Douglas Crimp: Before Pictures

Copublished with University of Chicago Press in 2016
Edited by Karen Kelly and Barbara Schroeder
Design by Joseph Logan
308 pages, 150 images, hardcover with jacket, 6 x 9 ½ inches
Includes a photo series by Zoe Leonard
ISBN-13: 978-0-2264234-5-6

$39.00

Douglas Crimp is best known for his work with the Pictures Generation—the very name of which Crimp coined to define the work of artists like Robert Longo and Cindy Sherman. But while his influence is widely recognized, we know little about Crimp’s own formative experiences before 1977, when he organized the exhibition Pictures. Before Pictures tells the story of Crimp’s life as a young gay man and art critic in New York City from the late 1960s through the turbulent 1970s. Crimp participated in all of what made the city so stimulating in that vibrant decade. The details of his professional and personal life are interwoven with the particularly rich history of New York at that time, producing a vivid portrait of both the critic and his adopted city. Part autobiography and part cultural history, Before Pictures is a courageous account of an exceptional period in both Crimp’s life and the life of New York. At the same time, it offers a deeply personal and engaging point of entry into important issues in contemporary art.

Praise and Press


Crimp is best known today as curator of the exhibition “Pictures” (1977), which helped to put postmodernism on the map, showcasing artists such as Sherrie Levine, Jack Goldstein, and Robert Longo. Before Pictures is a memoir of his ten preceding years. Graced with opulent photographs that form a close dialogue with the text, it is impressively quirky.

—Fernanda Eberstadt, Times Literary Supplement

Crimp’s is a memoir of looking and feeling self-conscious; seeing and being seen. Having chosen his experiences of cruising the crumbling New York of the 1970s as a structuring principle for his memoir, Crimp has written a book that is both partial in its approach and pleasurable to read.

—The Burlington Magazine

It starts like a classic bildungsroman from the mighty island-city: It’s 1967, and a young writer from a beautiful, bigoted town called Coeur d’Alene, Idaho, escapes to Manhattan to find himself. A decade later, he’s made his mark: It’s called “Pictures,” and it alters the course of art and its discourses.

What makes Douglas Crimp’s Before Pictures so remarkable is not just its subject—the art historian and AIDS activist’s early years leading up to the epoch-defining 1977 exhibition at Artists Space and the pair of titular essays that were so critical to its historicization.
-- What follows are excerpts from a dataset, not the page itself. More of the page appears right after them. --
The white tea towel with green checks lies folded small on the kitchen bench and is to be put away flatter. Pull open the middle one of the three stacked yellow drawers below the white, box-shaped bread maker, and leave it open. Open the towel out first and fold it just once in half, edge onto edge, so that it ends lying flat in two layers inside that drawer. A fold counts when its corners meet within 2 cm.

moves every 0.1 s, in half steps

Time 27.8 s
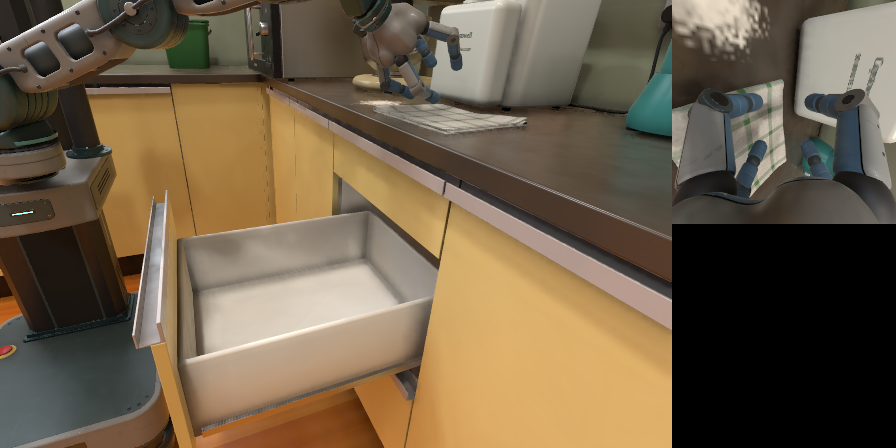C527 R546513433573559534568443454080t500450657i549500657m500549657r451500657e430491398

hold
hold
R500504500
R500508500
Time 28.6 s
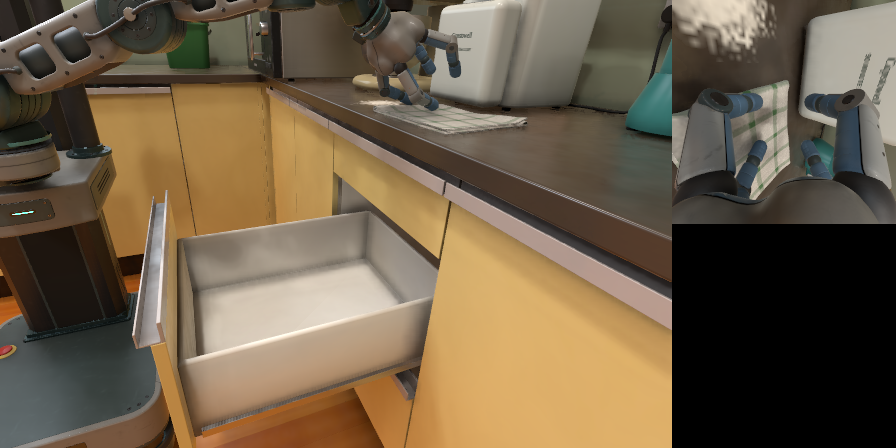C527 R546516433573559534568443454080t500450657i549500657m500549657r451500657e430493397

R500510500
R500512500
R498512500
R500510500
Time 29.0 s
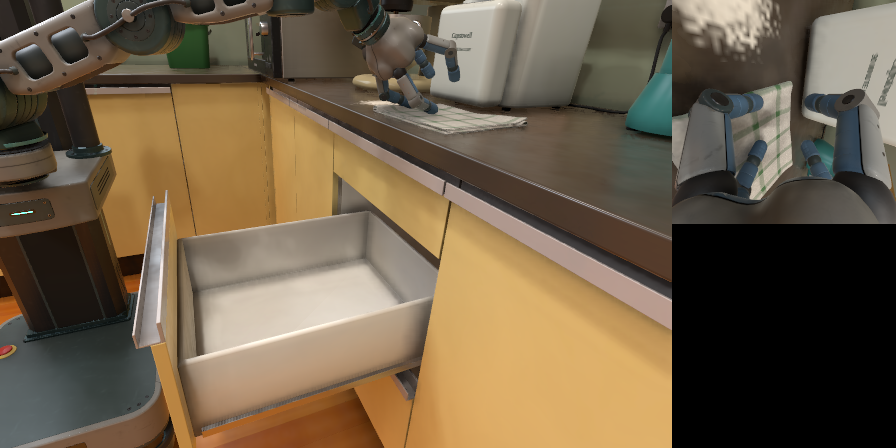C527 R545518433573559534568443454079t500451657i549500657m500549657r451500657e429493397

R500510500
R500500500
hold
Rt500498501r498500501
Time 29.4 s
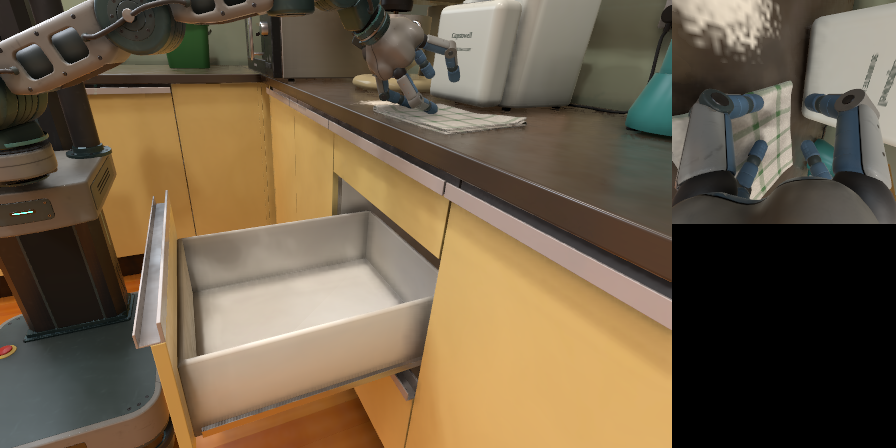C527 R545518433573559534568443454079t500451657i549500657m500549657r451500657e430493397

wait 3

It’s not just the casual meet-cutes at John Ashbery parties and the formative encounters with Agnes Martin and Ellsworth Kelly and Charles James and Daniel Buren; the early, incisive formalist writings whose frissons eventually inspired one of the great innovations in late-twentieth-century criticism: the recognition of a breach, which Crimp labels postmodernism, in modernist parables of art and theatricality. It’s how the story is told.

Before Pictures is a strange and shimmering chimera: Part memoir, part theory, it swerves and circles, often paragraph to paragraph, from anecdote to argument and back again, a graceful, unfussy waltz that sometimes seduces you into thinking that it’s “simply” autobiography. But the writing is also a performance of the necessary entanglement between serious thought and its “decor”—an entanglement that fascinates Crimp, and that makes him such an exceptional protagonist.

—David Velasco, Artforum

Crimp’s powerful insight is the backbone of his autobiographical book, Before Pictures, which blends conversational, gossipy storytelling with an encyclopedic personal history of cultural anecdotes. . . . Under the scope of Crimp’s vivid reflections, the crackling energy of the era feels fresh, as does his youthful negotiation of the queer culture and the progression of his professional career.